About

Paper Digest is a fully open-sourced project aim to help researchers and students to filter out the papers that they are interested in.

For the recommendation system part, I simply use strategies similar to those from https://www.scholar-inbox.com:

I extracted the embeddings of all arxiv abstracts in cs and stat from 2017 and stored them in huggingsface dataset — ArxivEmbedding. And this dataset will be updated every day according to Arxiv RSS feed. Two great open sourced embedding models are used to extract the embeddings on Github Actions:
- jasper_en_vision_language_v1
- conan_v1
Then, I just follow scholar-inbox to train a simple logistic regression model to predict the probability of papers, while some more complex sampling strategies are used to make the model more robust.
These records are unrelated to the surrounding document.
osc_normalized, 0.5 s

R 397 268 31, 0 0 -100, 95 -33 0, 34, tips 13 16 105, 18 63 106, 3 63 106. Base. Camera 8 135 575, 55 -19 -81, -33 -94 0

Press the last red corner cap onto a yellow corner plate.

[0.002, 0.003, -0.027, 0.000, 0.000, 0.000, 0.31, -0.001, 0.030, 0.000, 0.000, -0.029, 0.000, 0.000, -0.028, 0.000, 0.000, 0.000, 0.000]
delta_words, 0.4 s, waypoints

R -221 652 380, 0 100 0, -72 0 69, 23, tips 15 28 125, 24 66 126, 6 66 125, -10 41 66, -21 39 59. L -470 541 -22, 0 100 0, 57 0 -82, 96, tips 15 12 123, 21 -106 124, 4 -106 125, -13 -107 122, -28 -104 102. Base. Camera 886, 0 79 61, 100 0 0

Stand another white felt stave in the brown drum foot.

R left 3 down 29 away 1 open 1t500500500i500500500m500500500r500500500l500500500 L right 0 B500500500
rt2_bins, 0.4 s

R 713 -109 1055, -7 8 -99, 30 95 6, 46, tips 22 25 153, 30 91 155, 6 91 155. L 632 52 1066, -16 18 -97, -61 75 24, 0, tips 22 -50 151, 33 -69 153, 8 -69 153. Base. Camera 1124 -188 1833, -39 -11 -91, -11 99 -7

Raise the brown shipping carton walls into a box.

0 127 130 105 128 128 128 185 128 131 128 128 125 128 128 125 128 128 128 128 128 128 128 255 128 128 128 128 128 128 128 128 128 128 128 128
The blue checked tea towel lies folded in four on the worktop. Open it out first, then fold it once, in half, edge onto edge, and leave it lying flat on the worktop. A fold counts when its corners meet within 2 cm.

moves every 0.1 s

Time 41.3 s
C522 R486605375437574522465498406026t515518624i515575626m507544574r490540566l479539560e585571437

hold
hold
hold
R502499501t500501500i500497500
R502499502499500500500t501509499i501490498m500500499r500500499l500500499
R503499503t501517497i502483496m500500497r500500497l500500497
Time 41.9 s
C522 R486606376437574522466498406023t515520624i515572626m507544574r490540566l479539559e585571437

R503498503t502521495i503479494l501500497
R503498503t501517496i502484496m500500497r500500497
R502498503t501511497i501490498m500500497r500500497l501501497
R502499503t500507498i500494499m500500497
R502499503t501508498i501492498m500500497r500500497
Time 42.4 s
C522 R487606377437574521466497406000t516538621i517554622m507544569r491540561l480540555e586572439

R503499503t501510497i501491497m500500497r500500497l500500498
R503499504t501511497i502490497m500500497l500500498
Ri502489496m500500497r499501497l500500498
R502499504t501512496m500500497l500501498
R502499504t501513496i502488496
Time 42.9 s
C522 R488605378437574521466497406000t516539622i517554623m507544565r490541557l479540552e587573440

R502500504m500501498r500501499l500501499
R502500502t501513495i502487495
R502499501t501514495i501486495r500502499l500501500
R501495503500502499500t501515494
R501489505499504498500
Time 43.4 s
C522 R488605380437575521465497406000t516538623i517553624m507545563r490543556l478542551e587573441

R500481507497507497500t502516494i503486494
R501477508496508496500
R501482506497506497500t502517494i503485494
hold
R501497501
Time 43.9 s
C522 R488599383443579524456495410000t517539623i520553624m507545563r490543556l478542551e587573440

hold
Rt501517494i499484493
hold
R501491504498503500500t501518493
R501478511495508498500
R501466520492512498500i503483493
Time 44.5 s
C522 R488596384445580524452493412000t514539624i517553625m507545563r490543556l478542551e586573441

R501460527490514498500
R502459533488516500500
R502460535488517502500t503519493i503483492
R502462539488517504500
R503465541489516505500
You could also have full control of all the hyper-parameters of the training and recommendation process.
Then, I leverage the monthly 150$ free credits from xAI (using Grok3) to generate the great summary of the recommended papers. I really thank Elon Musk for these free credits.
Finally, I use Astro and the AstroPaper Theme to generate the static website, hosted on Vercel or Cloudflare. Of course, I use giscus to collect my labels to each new paper, which would be used in the next iteration of the recommendation system.

🥳 And I am very happy to say that, all the procedures above are totally free! Thanks for all these great free services!